Submitted to: Journal of Animal Science
Publication Type: Peer Reviewed Journal
Publication Acceptance Date: 8/1/1996
Publication Date: N/A
Interpretive Summary: Theoretically, nonlinear statistical methods are more appropriate than linear methods for analysis of traits that fall into discrete classes such as fertility and number of lambs born. However, nonlinear methods are computationally more difficult than linear methods. Therefore, it is important to determine how advantageous nonlinear models are relative to linear models under the same set of circumstances. The purpose of this paper was to compare goodness of fit and predictive ability of linear, threshold, Poisson and Negative Binomial sire and animal models for reproductive traits in sheep. In terms of goodness of fit, nonlinear mixed models did not show any advantage over linear mixed models in the analysis of reproductive data in this study. Linear and threshold mixed models yielded similar results, and both outperformed Poisson and Negative Binomial mixed models. With respect to predictive ability, differences between linear and nonlinear mixed models were almost negligible. However due to problems in estimating variances with Poisson and Negative Binomial mixed models, no definitive conclusions can be drawn from these analyses. Animal and sire models did not differ in goodness of fit or predictive ability. Models for analyzing reproductive traits such as those analyzed in this study should take into account permanent environmental effects.
Technical Abstract: The performance of linear and nonlinear sire and animal models in the analyses of reproductive traits (fertility, litter size and ovulation rate) in two sheep populations was compared using the criteria of goodness of fit and predictive ability.
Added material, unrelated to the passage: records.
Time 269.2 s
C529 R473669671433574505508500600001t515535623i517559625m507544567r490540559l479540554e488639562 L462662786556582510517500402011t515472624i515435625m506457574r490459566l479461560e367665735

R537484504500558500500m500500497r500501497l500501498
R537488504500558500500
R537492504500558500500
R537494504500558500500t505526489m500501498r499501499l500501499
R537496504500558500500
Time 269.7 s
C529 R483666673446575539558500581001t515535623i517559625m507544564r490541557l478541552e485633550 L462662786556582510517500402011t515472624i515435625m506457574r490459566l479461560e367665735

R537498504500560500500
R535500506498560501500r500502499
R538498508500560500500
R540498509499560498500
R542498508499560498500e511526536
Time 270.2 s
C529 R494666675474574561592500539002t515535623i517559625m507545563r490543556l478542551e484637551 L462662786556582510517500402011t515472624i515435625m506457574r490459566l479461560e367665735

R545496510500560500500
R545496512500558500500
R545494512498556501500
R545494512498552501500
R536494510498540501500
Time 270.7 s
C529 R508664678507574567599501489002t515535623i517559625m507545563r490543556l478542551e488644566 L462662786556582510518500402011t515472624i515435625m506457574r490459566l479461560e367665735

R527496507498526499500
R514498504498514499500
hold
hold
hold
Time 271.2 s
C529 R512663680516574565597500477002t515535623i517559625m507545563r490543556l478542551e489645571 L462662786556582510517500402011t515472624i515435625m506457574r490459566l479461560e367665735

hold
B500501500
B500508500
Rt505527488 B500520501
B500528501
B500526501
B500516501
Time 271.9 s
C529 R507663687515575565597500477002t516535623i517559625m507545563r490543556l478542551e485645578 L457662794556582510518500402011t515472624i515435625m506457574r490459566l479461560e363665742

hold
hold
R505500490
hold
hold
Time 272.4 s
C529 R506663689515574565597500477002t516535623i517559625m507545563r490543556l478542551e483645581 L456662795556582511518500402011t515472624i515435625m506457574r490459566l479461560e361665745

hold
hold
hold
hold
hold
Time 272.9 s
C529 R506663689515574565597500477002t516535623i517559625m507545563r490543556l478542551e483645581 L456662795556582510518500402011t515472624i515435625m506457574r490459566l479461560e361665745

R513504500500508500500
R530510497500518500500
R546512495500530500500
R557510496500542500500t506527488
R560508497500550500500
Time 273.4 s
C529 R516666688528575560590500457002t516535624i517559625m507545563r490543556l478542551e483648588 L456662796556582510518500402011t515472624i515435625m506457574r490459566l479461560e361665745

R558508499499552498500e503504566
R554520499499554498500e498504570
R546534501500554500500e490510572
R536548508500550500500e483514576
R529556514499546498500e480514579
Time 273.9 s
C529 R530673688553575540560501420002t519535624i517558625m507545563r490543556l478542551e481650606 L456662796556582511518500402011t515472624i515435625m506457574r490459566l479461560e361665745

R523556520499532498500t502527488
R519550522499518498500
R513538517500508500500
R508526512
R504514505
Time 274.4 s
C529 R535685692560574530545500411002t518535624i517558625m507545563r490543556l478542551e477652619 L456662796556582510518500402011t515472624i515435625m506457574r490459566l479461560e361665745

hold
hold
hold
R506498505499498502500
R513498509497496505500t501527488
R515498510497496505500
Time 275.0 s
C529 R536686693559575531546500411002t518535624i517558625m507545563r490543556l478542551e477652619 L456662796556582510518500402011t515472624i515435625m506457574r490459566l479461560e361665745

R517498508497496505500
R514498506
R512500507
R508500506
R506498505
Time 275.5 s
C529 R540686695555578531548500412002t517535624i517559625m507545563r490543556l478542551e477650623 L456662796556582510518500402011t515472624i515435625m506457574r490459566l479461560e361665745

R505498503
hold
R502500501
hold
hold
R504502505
Linear sire (LSM) and animal (LAM) models were used with all traits. Nonlinear models were the threshold, Poisson and Negative Binomial. Threshold sire (TSM) and animal (TAM) models were also used with all traits. Litter size and ovulation rate were also analyzed with Poisson and Negative Binomial sire (PSM and NBSM, respectively) and animal (PAM and NBAM, respectively) models. Variance components were those reported in a companion paper. For PAM a new set of variance components derived from the heritability found with the linear animal model was used (PAM-L). Mean square error (MSE) and correlations between fitted and observed values were the criteria for goodness of fit. Predictive ability was assessed by partitioning the data sets for the different traits into two subsets with the restriction that all levels of fixed effects were represented in each subset. Parameters from one subset were employed to predict observations in the other, and then MSE and correlations between observed and predicted values were used as criteria for model comparison. Within estimation procedure, breed and trait, goodness of fit of sire and animal models was rather similar. Linear and threshold models resulted in similar fit and both outperformed Poisson and Negative Binomial models. In terms of predictive ability, linear and threshold models performed only slightly better than Poisson and Negative Binomial models. Goodness of fit and predictive ability generally were better when models included permanent environment effects.